How much does int hashing improve performance? Lets say we have a robust system for the player so animations for jumping, falling, transitioning, sliding, walk/running, wall running , etc. As your example is, with pixel art specifically. How do you know when int hashing is worth the time investment?
It's a lot easier to just create your own animator yourself, especially for spritesheet-based animations. Do a foreach loop with each sprite and wait some time (depending on how much you want the animation to take)
@@Tarodev I mean a situation when bool will not switch back automatically. Like after attack or getting hit. F.e., if i get hit from OnTriggerEnter(), what should i do about get_hit animation? Run some delayed invoke, which will switch it off?
Well, i could check for every "true" boolean if it's clip is being played: GetCurrentAnimatorStateInfo(int).IsName(string) and, if so, to switch it off, if it's GetCurrentAnimatorStateInfo(int).normalizedTime > 1f . What do you think?
Very useful, I'm gonna try this method, but for a 3D game. Just a tiiiiny criticism, because I see this done in so many pieces of code: why try to shorten the var names so much that they become confusing? For instance, "private Animator _anim;". That should be "private Animator animator;", "anim" is confusing since it could also be an Animation. I see things like that done so much, and I wish people named their vars better.
I personally just started making things and looking up problems as I went. About as practical and un-academic as you could imagine. And as such, cannot recommend a more structured path.
If you’re looking for non-Unity C#, I learned largely by following IAmTimCorey on UA-cam. He was a fantastic teacher for early stuff, and had a few free series on UA-cam where you slowly build a big application that gets your feet wet with a lot of different stuff. I’ve heard his paid courses are great too.
I wasn't convinced until I saw I could bypass trying to line up the animator arrows in the grid
Exactly!
hahaha
I'm comforted knowing I'm not the only one driven crazy by this.

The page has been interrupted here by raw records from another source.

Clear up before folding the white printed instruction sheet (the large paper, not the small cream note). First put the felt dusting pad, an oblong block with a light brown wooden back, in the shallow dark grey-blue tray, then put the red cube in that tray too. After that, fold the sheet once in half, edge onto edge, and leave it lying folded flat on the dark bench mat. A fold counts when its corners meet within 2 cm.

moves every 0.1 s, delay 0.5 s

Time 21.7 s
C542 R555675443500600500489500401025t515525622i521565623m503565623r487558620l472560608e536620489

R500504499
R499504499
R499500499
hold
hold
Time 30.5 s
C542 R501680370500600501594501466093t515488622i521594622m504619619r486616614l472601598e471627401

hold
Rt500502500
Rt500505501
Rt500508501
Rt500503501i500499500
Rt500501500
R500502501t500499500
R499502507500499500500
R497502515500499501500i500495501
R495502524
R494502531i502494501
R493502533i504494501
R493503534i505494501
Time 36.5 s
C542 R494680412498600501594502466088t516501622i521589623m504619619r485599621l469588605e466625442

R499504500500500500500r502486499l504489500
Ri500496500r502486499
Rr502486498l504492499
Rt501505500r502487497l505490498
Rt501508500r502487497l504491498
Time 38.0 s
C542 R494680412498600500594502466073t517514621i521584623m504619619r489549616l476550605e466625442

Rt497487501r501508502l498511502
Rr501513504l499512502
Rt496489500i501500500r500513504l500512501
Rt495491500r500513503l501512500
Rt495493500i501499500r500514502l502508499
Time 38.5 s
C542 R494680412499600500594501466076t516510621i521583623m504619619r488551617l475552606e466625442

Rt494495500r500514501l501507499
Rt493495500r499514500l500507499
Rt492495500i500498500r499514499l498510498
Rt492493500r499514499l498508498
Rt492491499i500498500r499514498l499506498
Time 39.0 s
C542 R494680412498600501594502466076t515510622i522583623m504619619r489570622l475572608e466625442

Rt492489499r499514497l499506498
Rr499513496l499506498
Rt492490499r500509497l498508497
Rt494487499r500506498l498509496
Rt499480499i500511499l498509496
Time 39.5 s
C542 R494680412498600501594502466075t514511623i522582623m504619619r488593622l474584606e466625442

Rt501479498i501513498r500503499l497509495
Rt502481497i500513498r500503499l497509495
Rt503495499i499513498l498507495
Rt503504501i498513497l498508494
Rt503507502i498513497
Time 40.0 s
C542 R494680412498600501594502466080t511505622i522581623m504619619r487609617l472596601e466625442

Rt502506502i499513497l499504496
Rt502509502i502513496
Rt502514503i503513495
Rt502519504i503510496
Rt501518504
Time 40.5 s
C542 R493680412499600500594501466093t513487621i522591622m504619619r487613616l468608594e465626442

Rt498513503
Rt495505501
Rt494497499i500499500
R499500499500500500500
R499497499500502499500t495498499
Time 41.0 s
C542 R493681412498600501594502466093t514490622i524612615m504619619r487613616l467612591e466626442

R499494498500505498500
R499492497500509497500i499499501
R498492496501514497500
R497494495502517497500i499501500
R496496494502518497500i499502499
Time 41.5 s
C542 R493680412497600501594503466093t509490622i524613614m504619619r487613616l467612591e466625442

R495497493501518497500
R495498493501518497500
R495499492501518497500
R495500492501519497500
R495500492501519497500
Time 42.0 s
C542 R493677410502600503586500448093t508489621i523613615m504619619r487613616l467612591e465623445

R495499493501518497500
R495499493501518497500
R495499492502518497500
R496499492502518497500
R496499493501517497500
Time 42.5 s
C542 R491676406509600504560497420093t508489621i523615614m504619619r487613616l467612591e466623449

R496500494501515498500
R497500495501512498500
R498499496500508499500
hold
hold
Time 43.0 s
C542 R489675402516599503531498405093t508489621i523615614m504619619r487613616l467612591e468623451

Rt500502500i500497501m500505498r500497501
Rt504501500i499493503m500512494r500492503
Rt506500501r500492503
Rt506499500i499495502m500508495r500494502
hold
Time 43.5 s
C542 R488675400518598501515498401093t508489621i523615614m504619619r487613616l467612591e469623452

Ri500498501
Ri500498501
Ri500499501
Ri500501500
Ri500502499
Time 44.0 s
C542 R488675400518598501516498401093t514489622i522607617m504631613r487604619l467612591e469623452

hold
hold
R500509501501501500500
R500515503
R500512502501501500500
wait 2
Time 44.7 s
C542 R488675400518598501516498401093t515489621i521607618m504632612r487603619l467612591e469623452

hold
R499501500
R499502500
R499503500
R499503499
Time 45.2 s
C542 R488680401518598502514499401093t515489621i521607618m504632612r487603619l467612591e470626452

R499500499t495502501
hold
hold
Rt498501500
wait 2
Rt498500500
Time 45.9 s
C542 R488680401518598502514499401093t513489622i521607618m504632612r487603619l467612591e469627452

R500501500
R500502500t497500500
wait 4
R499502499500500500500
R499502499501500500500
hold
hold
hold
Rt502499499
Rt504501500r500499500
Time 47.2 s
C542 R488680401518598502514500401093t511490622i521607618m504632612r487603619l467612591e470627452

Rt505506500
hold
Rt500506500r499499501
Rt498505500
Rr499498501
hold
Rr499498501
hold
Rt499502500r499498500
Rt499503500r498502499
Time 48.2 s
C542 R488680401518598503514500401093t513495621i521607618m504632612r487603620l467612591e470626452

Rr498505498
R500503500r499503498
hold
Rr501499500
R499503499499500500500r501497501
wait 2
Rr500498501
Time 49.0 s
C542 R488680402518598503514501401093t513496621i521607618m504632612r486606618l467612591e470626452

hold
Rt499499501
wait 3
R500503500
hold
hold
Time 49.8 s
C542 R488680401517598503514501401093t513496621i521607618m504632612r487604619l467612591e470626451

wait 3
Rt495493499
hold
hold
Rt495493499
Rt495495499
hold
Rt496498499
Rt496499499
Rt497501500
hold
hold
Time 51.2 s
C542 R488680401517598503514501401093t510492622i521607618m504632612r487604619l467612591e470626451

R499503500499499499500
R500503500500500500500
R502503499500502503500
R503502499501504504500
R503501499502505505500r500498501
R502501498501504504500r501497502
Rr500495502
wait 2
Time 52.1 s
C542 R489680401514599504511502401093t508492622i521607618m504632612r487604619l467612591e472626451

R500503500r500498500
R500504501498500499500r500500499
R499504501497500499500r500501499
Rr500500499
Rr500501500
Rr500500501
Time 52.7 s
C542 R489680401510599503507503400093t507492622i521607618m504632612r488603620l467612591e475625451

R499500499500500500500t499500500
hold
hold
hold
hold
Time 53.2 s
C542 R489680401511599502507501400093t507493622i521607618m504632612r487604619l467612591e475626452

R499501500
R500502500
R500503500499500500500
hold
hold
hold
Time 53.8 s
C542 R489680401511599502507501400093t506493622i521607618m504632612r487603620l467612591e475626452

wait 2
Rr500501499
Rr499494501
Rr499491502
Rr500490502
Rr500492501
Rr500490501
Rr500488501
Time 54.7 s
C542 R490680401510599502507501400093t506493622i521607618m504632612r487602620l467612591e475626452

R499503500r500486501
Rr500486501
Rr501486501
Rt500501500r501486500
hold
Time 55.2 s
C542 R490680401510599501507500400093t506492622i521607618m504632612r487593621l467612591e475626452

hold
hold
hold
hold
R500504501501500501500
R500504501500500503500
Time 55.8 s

I also spend way more time in Shader Graph lining up nodes than I do making actual shaders...
this saves me soooooo muuuuuuuchhhh tiiiime i love this video
@@blameyourm8519😊p . ;blue🔵 h😊) gF/+0=°Phl de₹
I love how this video is under 2 minutes. Quick and straight to the point. Personally, I prefer the tree and have spent a great amount of time mastering it, but for quick prototypes and game jams this would be WAY faster to set up compared to messing with the tree.
Glad you enjoyed the short form content brother 🙏
What do you prefer about the graph/tree? I've only made a couple small projects in Unity, but this approach seems much more convenient to me. Would it be a problem with scale?
@@Glooberloob The strength of the graph/tree I believe would be helpful for 3D games such as combo-ing and whatnot. Also, the Finite State Machine Behavior can be more easily used in conjunction with the graph/tree (I think, correct me if I'm wrong but I find it easier to fix there especially with AI)
I am working on animations literally this second. God sent you
I switched to code-driven animation almost from day 1 of learning Unity after seeing LRG's tutorial on how to avoid Mekanim spiderweb madness. I barely even know how to use the Unity animator at this point. Your string hash to int trick is something I have not been doing though, until now! Thanks!
Got a link to that video?
@@gamedevteacher7065 ua-cam.com/video/nBkiSJ5z-hE/v-deo.html&ab_channel=LostRelicGames
Simple little string based animator state machine. I've extended it a bit for personal use and even implemented parts of yours, but John's does a fine job even just out-of-the-box
Have been programming in Unity for over 6 years and always wrote my own animation system to avoid the issues addressed in this video.
I never heard of CrossFade, this would have solved everything I solved writing my own systems while keeping it connected to the tools Unity Provided. Thank you for showing this!
To return the favor, let me address the following thing I noticed about the video:
About the animation states. I categorize finite state machines into 3 categories:
Level 1: Tracking state by multiple booleans
Level 2: Tracking state by an enum
Level 3: Tracking state / having the logics of states in separate classes.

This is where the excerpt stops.